Interesting and not so interesting update to RTINGS burn-in test. Quick summary:

  • Most of the OLEDs in their test are holding up pretty well, much better than I was expecting given the early hiccups.
  • For LG WOLEDs its business as usual with no severe burn-in.
  • First generation QD-OLEDs are not doing as well as WOLEDs under RTINGS test condition. This is in part due to software problems such as Samsung requiring you to manually run long compensation cycles until a recent firmware update.
  • Samsung continues their tradition of reducing monitor brightness after release by limiting SDR brightness on their OLED G8 monitor.

Keep in mind that this test is inherently unrealistic as they are stressing these displays way more than 99% of people would ever do. They are continually displaying static content with extremely limited variation in pixel colour for extended periods of time.
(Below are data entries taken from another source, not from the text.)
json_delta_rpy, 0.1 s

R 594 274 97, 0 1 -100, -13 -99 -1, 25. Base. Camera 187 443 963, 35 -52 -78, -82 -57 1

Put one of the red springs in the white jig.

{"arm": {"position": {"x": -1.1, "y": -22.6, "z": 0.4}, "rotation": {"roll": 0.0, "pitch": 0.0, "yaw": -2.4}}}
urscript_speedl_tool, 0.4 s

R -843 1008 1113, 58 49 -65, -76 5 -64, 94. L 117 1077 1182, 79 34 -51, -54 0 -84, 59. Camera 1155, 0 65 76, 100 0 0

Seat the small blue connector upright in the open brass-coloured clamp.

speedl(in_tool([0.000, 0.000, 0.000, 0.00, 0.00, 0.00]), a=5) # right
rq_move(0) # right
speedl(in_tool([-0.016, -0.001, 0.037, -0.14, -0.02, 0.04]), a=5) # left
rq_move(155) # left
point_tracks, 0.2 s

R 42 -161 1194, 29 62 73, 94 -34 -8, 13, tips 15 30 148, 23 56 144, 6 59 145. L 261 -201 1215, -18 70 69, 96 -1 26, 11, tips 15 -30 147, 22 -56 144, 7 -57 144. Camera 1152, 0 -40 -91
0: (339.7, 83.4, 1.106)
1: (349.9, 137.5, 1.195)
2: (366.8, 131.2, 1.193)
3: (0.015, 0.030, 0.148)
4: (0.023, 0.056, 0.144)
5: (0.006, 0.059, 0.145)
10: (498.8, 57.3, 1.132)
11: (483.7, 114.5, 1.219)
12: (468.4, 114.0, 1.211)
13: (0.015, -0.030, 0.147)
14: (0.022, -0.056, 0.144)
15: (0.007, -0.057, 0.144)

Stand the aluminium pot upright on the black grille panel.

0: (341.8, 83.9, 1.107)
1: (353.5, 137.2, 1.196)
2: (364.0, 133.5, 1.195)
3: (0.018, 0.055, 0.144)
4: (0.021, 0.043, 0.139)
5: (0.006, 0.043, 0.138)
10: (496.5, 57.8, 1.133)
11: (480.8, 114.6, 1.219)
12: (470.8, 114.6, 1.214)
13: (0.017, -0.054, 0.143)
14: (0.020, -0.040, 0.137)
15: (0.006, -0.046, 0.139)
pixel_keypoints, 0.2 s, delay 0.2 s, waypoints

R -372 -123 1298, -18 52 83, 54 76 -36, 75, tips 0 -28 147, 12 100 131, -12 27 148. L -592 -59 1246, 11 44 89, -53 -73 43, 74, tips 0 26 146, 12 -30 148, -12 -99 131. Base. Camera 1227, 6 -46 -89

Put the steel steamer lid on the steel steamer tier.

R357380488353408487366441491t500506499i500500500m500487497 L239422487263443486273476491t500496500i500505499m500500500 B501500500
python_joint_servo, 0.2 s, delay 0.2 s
However they are also only displaying SDR content so this doesnt really represent what continual HDR use might do.

[–] [email protected] 1 points 11 months ago (1 children)

Keep in mind that this test is inherently unrealistic

I wouldn't say it's necessarily unrealistic.

They found burn-in with 700 hours of 16:9.

But how long should the monitor go before burning in?

3 years? In 1.5 years, 700 hours of 16:9 is only about 1.2 hours a day of 16:9 content which is not unrealistic in the slightest. Even double that is not unrealistic and burn-in in less than 1 year...

That's certainly problematic.

This is exactly what happened to my monitor. Visible burn-in in 10 months, and 1.5 years on now it's even worse.

[–] [email protected] 1 points 11 months ago

Did you miss the part where they explicitly tested in on the same content the entire time, which makes burn in much worse?